Figure 6. L-CSNO inhibition of voltage-gated K⁺ current.

(A) Top view: Schematic showing L-CSNO’s effect of altering the structure of the Kv multimer. The HDX data (Figure 3 and Supplemental Figure 3) show that the tertiary structure of Kvβ2 is altered by L-CSNO binding to make the protein more concave, particularly at the base near the site of its interaction with Kvα proteins.
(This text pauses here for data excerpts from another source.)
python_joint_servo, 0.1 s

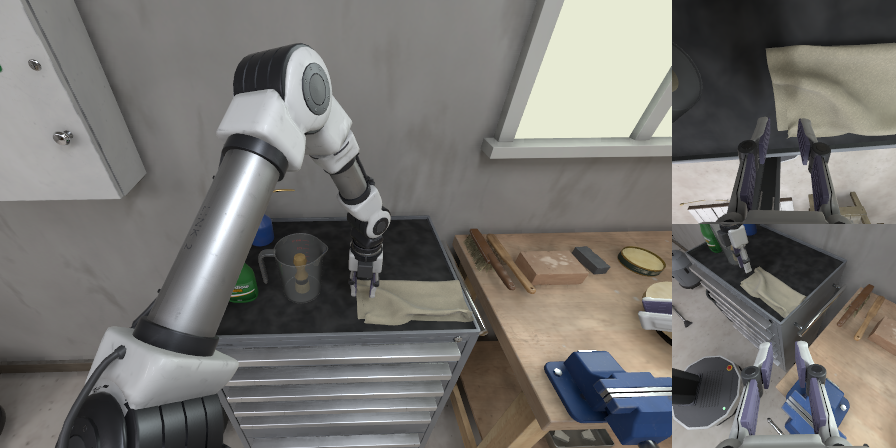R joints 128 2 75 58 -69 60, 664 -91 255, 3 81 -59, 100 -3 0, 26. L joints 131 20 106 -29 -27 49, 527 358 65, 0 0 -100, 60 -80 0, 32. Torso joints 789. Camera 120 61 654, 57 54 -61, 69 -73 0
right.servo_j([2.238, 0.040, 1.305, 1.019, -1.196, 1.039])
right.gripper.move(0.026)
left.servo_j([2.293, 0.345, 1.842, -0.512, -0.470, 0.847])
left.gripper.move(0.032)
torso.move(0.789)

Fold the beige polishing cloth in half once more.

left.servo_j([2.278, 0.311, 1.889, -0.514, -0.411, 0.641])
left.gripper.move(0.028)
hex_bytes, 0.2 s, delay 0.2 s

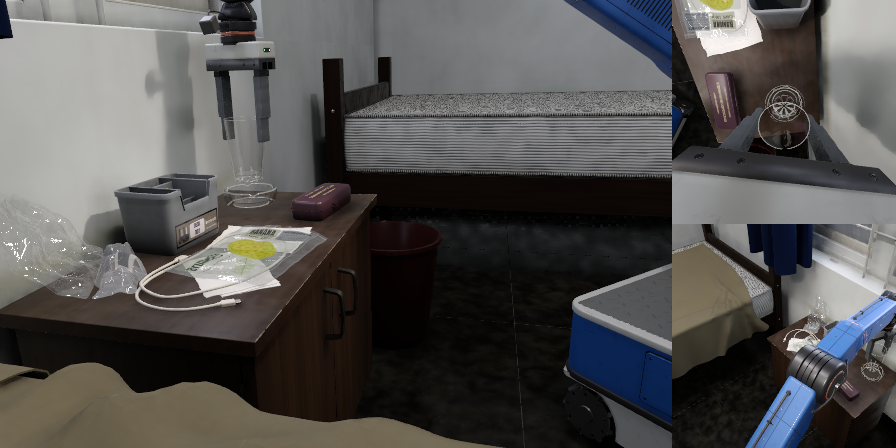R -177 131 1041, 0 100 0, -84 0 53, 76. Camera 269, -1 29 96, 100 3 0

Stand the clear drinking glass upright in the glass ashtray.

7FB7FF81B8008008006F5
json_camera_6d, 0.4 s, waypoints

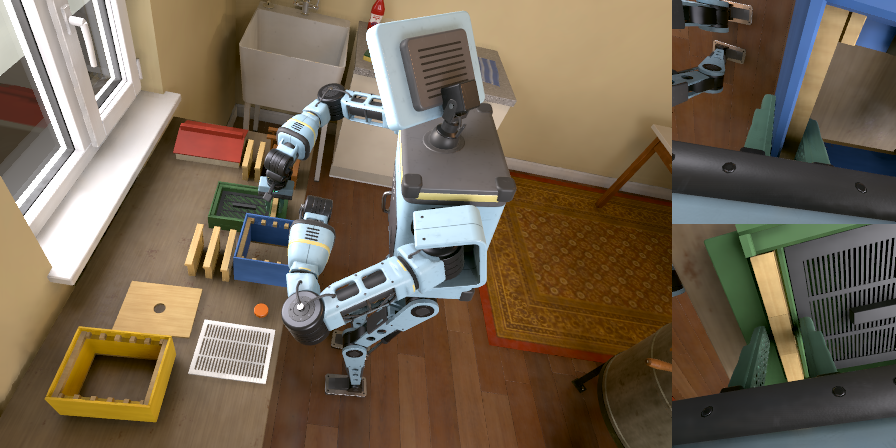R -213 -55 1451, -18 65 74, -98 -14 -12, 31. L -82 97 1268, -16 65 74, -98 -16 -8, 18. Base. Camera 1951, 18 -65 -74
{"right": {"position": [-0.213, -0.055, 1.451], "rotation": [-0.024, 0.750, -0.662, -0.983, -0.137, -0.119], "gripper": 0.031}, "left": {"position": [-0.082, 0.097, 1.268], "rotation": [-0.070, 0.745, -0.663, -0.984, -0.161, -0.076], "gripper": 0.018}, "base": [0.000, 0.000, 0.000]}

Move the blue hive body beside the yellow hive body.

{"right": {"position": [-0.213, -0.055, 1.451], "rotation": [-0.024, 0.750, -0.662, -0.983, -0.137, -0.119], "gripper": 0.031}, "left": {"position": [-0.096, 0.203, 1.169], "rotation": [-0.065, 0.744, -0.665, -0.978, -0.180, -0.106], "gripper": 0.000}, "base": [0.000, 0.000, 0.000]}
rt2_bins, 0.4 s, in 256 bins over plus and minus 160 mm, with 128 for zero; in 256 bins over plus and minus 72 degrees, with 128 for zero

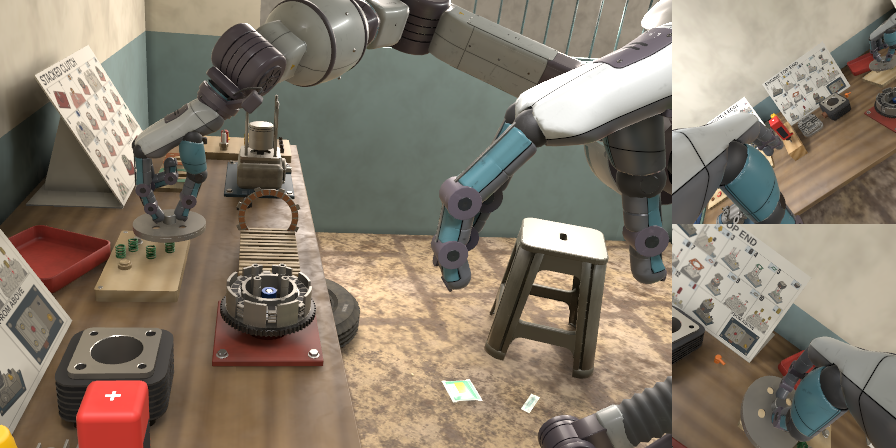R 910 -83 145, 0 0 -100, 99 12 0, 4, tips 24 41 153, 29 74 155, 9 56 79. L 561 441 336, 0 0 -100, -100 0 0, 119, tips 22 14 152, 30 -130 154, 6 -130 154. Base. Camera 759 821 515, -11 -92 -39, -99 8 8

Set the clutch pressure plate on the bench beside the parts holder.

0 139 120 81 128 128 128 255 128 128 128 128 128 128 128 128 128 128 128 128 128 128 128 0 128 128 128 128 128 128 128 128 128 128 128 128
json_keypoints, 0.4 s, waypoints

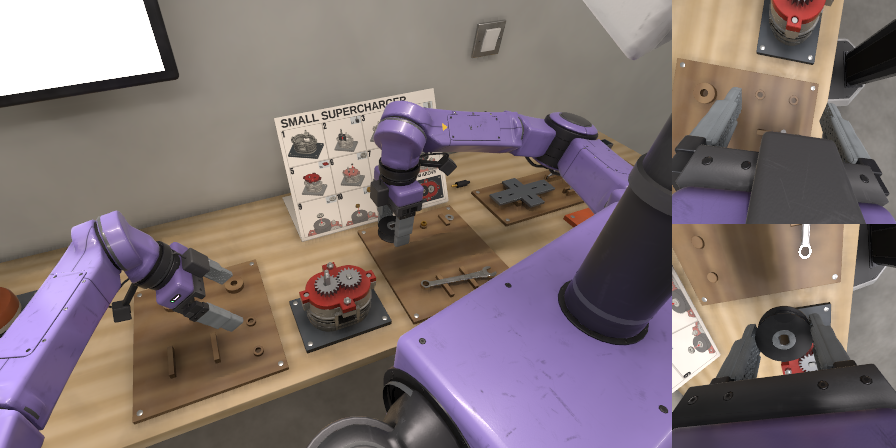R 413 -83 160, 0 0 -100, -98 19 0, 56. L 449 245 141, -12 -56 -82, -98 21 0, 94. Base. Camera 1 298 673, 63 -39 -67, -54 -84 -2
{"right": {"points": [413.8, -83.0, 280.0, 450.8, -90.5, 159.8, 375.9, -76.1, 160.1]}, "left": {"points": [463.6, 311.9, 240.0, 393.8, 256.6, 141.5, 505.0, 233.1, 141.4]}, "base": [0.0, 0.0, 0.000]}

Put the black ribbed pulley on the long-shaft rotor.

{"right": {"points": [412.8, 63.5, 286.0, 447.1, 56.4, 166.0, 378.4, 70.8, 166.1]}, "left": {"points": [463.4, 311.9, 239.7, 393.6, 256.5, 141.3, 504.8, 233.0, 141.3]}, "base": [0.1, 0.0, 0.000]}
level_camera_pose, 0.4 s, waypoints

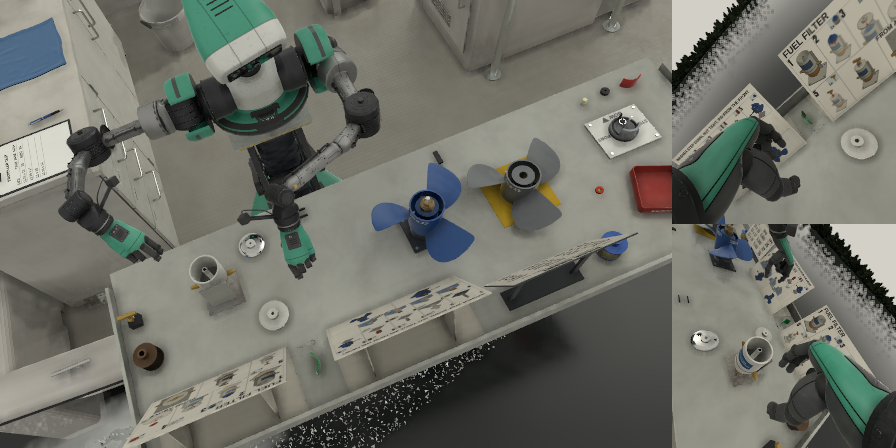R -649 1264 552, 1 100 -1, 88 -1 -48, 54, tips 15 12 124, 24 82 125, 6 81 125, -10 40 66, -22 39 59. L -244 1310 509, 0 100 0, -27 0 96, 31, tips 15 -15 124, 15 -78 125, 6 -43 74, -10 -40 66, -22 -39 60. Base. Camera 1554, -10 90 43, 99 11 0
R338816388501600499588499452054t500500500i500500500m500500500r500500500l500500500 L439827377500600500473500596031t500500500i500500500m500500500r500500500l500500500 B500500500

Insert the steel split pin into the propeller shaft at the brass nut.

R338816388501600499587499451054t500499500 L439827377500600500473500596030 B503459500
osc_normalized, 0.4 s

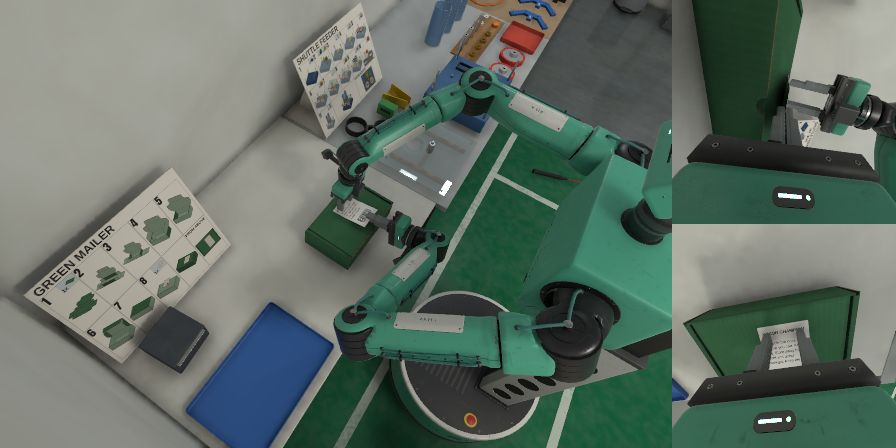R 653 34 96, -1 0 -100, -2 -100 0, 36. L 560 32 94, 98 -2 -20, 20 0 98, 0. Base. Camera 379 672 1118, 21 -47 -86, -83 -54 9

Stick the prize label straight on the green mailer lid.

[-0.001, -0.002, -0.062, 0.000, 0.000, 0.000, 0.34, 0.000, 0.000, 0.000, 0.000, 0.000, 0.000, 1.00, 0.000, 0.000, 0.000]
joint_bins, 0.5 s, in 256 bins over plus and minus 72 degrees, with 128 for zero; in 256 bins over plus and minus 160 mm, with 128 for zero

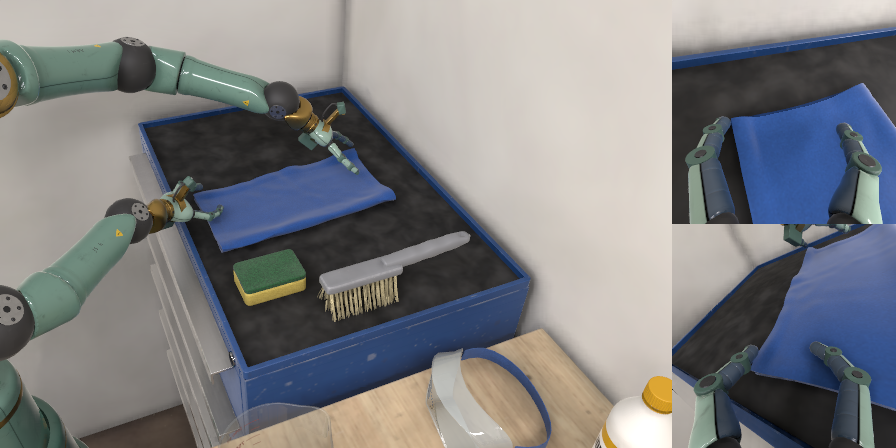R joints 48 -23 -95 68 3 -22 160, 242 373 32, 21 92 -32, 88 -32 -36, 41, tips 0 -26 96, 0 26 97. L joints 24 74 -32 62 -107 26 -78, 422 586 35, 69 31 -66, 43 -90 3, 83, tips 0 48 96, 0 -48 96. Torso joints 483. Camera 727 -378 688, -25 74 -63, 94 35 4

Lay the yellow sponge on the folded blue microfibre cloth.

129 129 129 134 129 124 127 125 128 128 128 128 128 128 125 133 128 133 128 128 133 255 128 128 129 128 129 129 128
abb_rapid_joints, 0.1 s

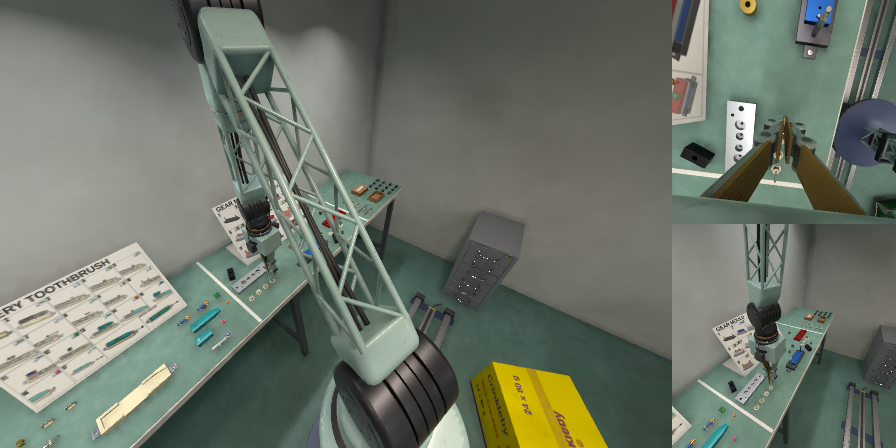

Kv1.1 T1 is also affected (Figure 3 and Supplemental Figure 3), but patch clamp data suggest that the interaction with Kvβ2 is essential for a functional effect (Figure 2). L-CSNO is formed from GSNO by γ-glutamyl transpeptidase and downstream dipeptidases (1), signaling increased V_E (1). GSNO is formed, in turn, by NOS activation, oxyhemoglobin desaturation, ceruloplasmin and other metalloproteins capable of transferring NO⁺ equivalents to thiolate anions. Uniquely, NO is not transferred to the Kv proteins. D-CSNO does not share the activity of L-CSNO (Figures 2–5), though both isomers form NO at the same rate (20). (B) Lateral view of the Kvα/Kvβ complex in the plasma membrane, as in Figure 2A: side view of K⁺ exit from the cell. (C) Based on HDX, approximate sites of L-SNO binding in the 4 Kvβ2 subunits. (D) In silico estimates of L-CSNO interaction with Kvβ2 amino acids using ChemDraw and Schrödinger Maestro software. Reproduced with permission from V. Ferrante.